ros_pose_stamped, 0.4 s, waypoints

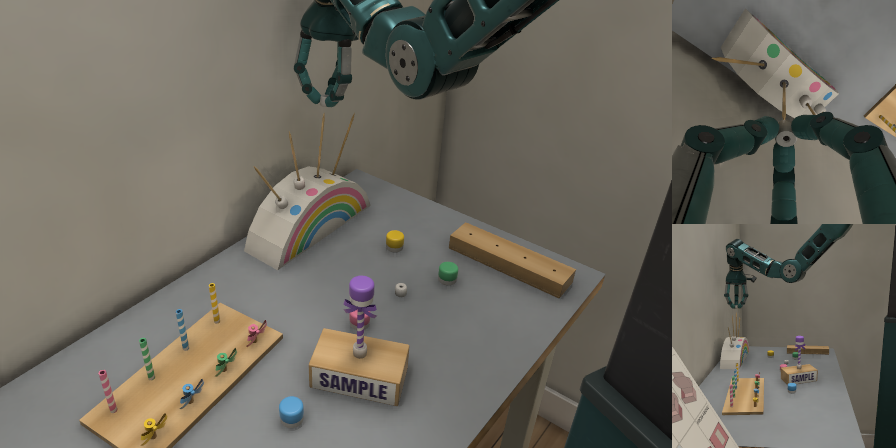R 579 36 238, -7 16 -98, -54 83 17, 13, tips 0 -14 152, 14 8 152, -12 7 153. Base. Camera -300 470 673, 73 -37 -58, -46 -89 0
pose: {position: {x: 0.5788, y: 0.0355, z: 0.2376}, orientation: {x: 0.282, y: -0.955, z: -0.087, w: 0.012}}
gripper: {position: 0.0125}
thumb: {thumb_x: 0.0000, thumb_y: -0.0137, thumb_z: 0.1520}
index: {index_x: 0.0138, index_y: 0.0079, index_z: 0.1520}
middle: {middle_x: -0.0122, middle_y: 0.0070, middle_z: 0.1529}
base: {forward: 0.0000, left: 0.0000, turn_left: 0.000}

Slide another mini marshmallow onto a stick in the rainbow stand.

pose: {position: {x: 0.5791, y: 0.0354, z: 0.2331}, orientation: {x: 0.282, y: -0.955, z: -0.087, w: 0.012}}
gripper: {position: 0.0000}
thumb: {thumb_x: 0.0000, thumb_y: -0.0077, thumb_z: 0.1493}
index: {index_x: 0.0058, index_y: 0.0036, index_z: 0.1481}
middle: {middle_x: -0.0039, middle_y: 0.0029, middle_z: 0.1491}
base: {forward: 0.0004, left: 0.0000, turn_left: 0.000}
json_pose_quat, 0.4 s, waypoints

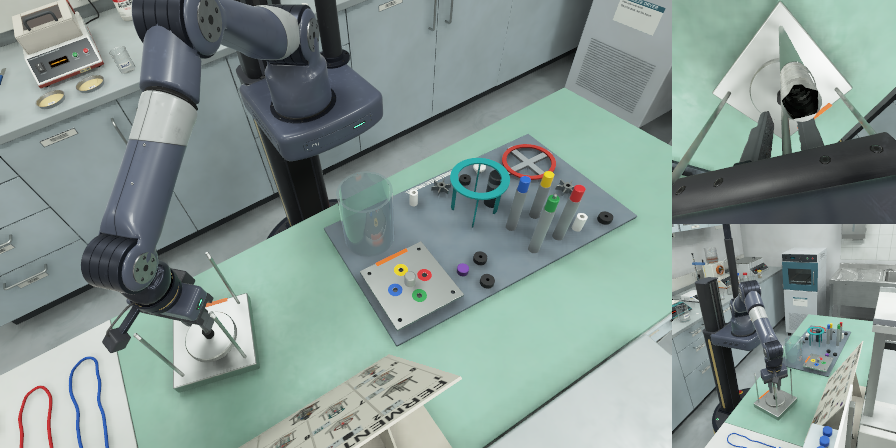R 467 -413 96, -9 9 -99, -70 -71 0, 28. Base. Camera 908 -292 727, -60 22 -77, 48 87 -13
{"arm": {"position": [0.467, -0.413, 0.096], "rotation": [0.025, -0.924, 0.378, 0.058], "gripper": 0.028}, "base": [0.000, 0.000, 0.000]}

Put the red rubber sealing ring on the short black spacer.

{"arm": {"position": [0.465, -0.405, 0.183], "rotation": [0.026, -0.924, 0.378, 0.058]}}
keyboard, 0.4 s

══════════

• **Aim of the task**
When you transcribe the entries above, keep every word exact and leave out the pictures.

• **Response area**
ros_pose_stamped, 0.4 s, waypoints

R 579 36 238, -7 16 -98, -54 83 17, 13, tips 0 -14 152, 14 8 152, -12 7 153. Base. Camera -300 470 673, 73 -37 -58, -46 -89 0
pose: {position: {x: 0.5788, y: 0.0355, z: 0.2376}, orientation: {x: 0.282, y: -0.955, z: -0.087, w: 0.012}}
gripper: {position: 0.0125}
thumb: {thumb_x: 0.0000, thumb_y: -0.0137, thumb_z: 0.1520}
index: {index_x: 0.0138, index_y: 0.0079, index_z: 0.1520}
middle: {middle_x: -0.0122, middle_y: 0.0070, middle_z: 0.1529}
base: {forward: 0.0000, left: 0.0000, turn_left: 0.000}

Slide another mini marshmallow onto a stick in the rainbow stand.

pose: {position: {x: 0.5791, y: 0.0354, z: 0.2331}, orientation: {x: 0.282, y: -0.955, z: -0.087, w: 0.012}}
gripper: {position: 0.0000}
thumb: {thumb_x: 0.0000, thumb_y: -0.0077, thumb_z: 0.1493}
index: {index_x: 0.0058, index_y: 0.0036, index_z: 0.1481}
middle: {middle_x: -0.0039, middle_y: 0.0029, middle_z: 0.1491}
base: {forward: 0.0004, left: 0.0000, turn_left: 0.000}
json_pose_quat, 0.4 s, waypoints

R 467 -413 96, -9 9 -99, -70 -71 0, 28. Base. Camera 908 -292 727, -60 22 -77, 48 87 -13
{"arm": {"position": [0.467, -0.413, 0.096], "rotation": [0.025, -0.924, 0.378, 0.058], "gripper": 0.028}, "base": [0.000, 0.000, 0.000]}

Put the red rubber sealing ring on the short black spacer.

{"arm": {"position": [0.465, -0.405, 0.183], "rotation": [0.026, -0.924, 0.378, 0.058]}}
keyboard, 0.4 s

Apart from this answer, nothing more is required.